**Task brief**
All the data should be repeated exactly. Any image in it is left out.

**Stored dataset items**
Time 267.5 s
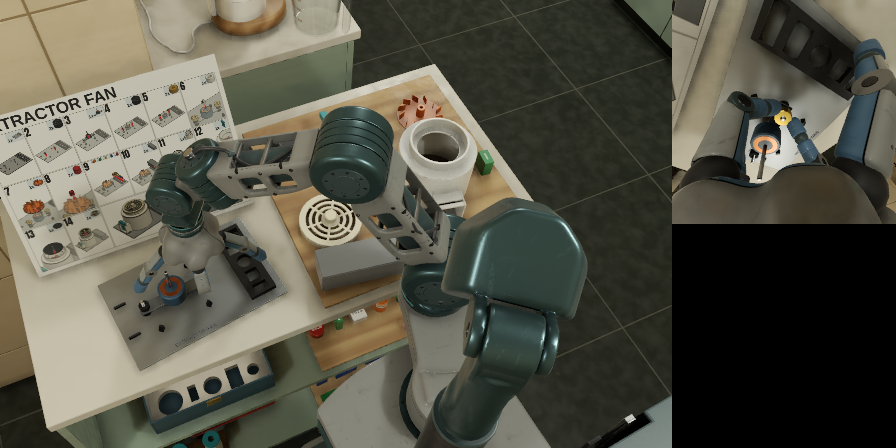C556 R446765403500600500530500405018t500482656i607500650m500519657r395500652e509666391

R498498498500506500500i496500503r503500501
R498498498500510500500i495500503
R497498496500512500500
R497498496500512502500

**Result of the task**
Time 267.5 s
C556 R446765403500600500530500405018t500482656i607500650m500519657r395500652e509666391

R498498498500506500500i496500503r503500501
R498498498500510500500i495500503
R497498496500512500500
R497498496500512502500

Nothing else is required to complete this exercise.